More people renting, less buying sf homes?
- snitzoid
- 6 hours ago
- 3 min read
Shocker! Sky-high housing prices and interest rates have pushed people to rent.
Demand for Rental Housing Drives Unexpected Jump in Building
Apartment construction is climbing steadily, while the construction of single-family homes is declining
By Rebecca Picciotto, WSJ
Updated Aug. 19, 2025 2:54 pm ET
U.S. housing construction surged in July, exceeding expectations, driven by a strong recovery in the multifamily market.
Housing construction in the U.S. jumped much more than expected last month, reflecting a recovery in the multifamily market as developers respond to demand for rental housing.
Housing starts, a measurement of home construction, were 12.9% higher in July compared with a year earlier, according to Census Bureau data on Tuesday. Economists surveyed by The Wall Street Journal had expected a 2.8% increase.
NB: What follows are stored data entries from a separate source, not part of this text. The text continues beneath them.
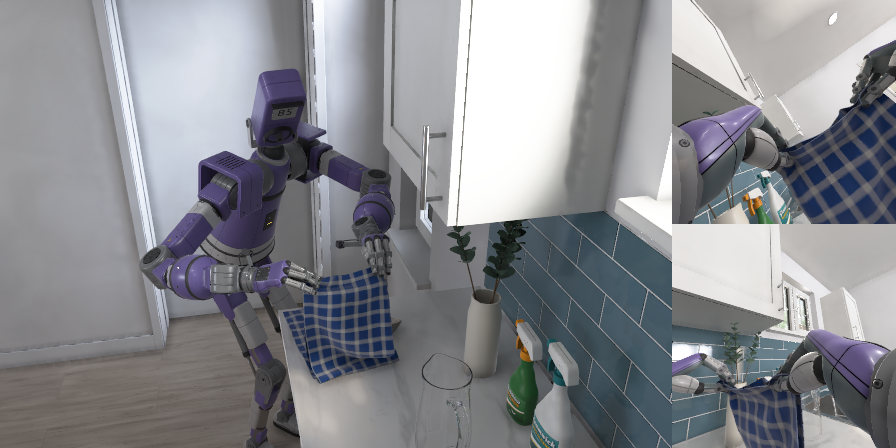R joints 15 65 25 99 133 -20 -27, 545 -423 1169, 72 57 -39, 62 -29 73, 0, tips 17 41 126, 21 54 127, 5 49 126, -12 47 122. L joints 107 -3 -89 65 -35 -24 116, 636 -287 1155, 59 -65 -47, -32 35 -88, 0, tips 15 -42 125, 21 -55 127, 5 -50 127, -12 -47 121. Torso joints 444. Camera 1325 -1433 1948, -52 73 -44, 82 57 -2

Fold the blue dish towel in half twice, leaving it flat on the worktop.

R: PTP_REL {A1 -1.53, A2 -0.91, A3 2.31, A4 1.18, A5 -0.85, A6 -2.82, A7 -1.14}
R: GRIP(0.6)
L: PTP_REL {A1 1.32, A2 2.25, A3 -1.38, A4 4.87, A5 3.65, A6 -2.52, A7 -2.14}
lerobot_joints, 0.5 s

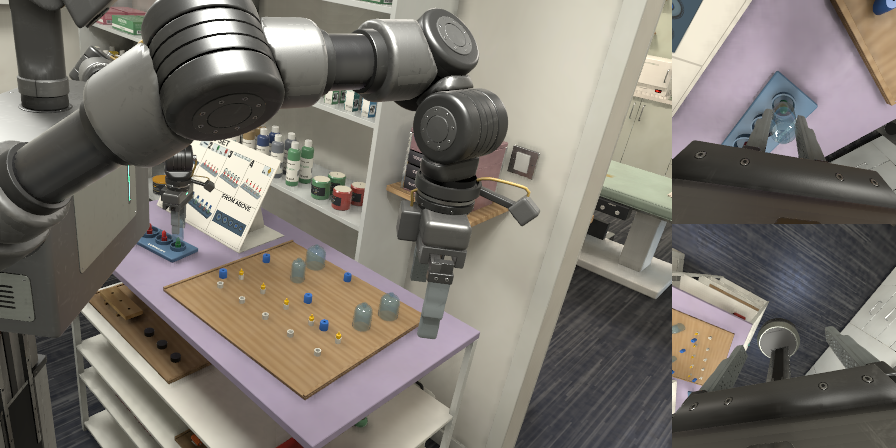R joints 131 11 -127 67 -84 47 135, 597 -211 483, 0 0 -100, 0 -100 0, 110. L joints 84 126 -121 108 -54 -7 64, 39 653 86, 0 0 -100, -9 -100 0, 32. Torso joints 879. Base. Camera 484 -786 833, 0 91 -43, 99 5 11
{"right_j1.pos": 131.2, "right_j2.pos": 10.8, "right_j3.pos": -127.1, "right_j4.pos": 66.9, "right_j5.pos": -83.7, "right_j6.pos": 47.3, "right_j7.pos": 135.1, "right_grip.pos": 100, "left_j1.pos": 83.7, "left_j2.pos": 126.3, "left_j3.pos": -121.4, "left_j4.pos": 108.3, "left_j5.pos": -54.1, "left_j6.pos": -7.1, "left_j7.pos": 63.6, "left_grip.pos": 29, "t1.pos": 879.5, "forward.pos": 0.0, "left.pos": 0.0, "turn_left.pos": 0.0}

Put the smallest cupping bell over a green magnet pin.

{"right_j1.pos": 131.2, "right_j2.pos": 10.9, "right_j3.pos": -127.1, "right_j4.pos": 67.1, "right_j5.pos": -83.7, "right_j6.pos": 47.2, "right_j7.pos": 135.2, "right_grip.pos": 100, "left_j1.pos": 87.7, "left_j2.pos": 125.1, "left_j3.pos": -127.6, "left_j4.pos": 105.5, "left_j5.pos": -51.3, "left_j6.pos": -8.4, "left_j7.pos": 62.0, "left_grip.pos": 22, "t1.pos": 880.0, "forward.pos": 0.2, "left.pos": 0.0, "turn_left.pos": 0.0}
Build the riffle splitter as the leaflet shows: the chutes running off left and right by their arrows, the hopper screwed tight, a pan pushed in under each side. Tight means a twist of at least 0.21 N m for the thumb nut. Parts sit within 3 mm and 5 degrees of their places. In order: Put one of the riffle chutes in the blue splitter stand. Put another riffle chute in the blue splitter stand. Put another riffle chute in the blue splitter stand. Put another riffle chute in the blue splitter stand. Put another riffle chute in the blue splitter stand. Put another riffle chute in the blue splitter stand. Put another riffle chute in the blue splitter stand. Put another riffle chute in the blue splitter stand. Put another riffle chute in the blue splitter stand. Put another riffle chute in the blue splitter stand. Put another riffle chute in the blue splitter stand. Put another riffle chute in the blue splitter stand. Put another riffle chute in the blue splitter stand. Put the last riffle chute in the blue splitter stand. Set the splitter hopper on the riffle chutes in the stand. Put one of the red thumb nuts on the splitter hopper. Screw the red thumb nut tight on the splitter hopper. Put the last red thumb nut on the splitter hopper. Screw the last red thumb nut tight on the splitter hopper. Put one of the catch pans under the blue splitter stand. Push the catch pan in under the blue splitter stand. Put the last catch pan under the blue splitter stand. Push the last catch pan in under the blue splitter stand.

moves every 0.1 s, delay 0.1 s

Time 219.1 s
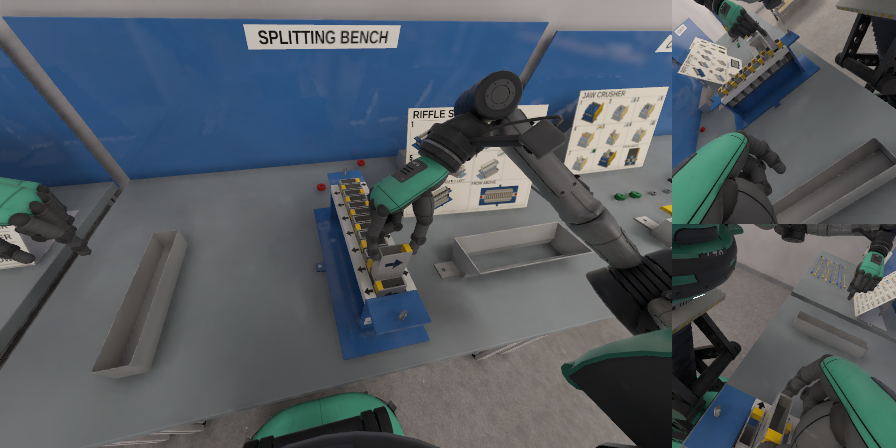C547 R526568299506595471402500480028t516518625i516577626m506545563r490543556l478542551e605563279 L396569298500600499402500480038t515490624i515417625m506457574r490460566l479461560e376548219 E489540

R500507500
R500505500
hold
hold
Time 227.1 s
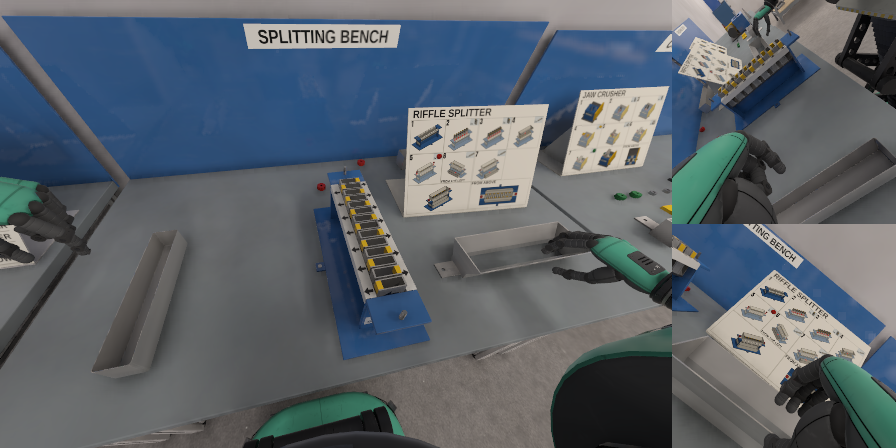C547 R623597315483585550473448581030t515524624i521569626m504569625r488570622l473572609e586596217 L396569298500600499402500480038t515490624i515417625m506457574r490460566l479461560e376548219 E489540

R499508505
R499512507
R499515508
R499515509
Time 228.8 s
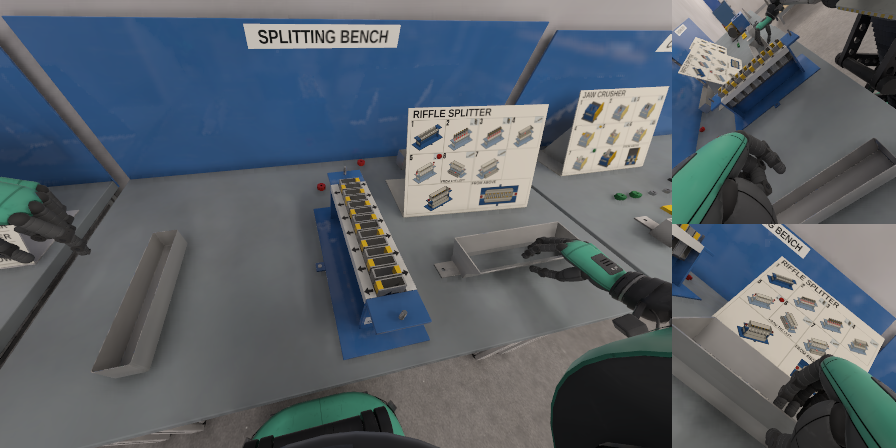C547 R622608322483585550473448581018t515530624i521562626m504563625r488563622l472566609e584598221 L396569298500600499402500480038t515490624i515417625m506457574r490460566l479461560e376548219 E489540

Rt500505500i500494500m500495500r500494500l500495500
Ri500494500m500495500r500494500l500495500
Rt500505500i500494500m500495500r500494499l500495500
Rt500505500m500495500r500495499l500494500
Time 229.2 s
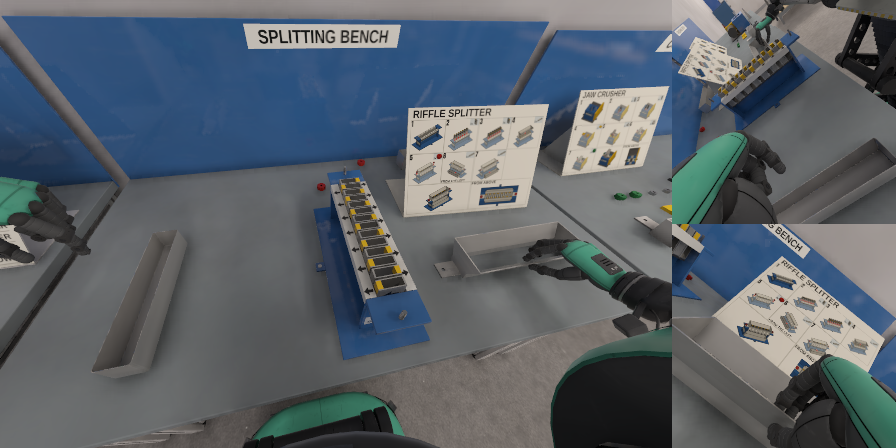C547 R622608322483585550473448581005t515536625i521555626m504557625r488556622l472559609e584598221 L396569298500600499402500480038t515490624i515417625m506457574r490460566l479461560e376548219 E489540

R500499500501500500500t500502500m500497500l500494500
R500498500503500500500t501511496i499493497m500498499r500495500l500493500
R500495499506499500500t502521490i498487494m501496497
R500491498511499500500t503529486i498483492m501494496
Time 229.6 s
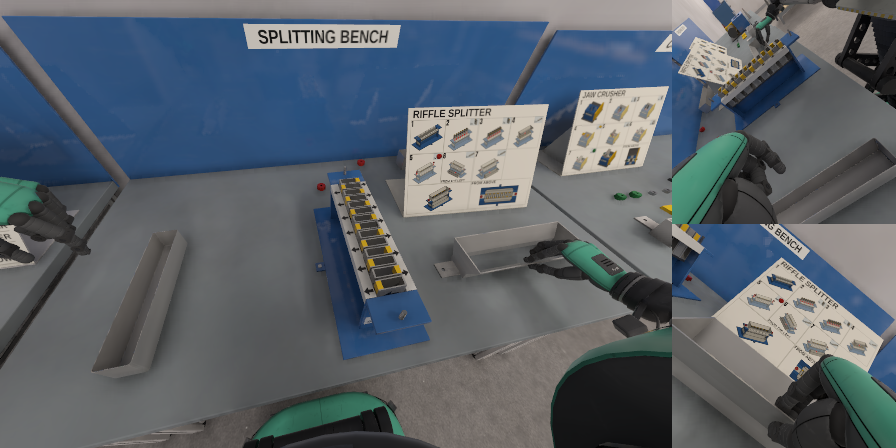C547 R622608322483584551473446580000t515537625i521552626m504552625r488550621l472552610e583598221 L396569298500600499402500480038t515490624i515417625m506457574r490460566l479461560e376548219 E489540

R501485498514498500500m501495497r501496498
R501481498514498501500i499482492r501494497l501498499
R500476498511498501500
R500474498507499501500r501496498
Rental housing drove the big increase. Construction of projects with five units or more was 27.4% higher in July compared with last year, while starts of single-unit projects were 7.8% higher.
Some of that growth is merely a return-to-normalcy after an abnormal pause in construction last summer, when many builders were waiting for a potential interest-rate cut in the fall.
But the July spike also represents a more fundamental divergence in the housing market: Apartment construction is recovering steadily while single-family construction is declining. Construction of projects with five units or more is 18.1% higher from the start of the year.
More would-be home buyers are renting for longer, waiting for mortgage rates to fall and driving up demand for apartment leases. That boost in rental demand, along with an expectation that national rent growth will rebound by the end of this year, has helped multifamily developers secure financing for new projects.
“It’s not a fluke,” said Robert Dietz, chief economist at the National Association of Home Builders. “It goes back to that same housing-affordability story.”
Home-builder confidence, meanwhile, is hovering around the lowest levels of the past decade. That reflects stubbornly high interest rates and increasing material costs because of tariffs. Since the start of the year, single-family housing starts are down 4.2%.
Those high mortgage rates, along with high home prices, are also keeping many prospective buyers on the sidelines. In turn, builders are struggling to sell an oversupply of single-family homes that piled up when interest rates were low and construction was less costly. As they slowly work through that supply glut, builders have pulled back on building more of these homes.
Much of the new construction is concentrated in the Midwest, where housing costs are relatively affordable compared with the rest of the U.S.
Despite the uptick in home construction last month, the outlook for builders through the rest of this year is still murky. The number of new building permits, a gauge of planned construction, was 5.7% lower in July than last year.
That was also worse on single-family homes: Single-family home permits were 7.9% lower last month compared with a year earlier and 1.8% lower for multifamily.
“That largely reflects still-present economic uncertainty,” said Moody’s economist Matthew Walsh.
Roughly 60% of home builders say their suppliers have increased material costs because of President Trump’s tariff policy, according to Dietz. Builders are also worried about immigrant deportations threatening their workforces, which rely heavily on foreign-born labor.
“We haven’t really seen that manifest in the data yet, but I think that is the next thing to come,” Walsh said.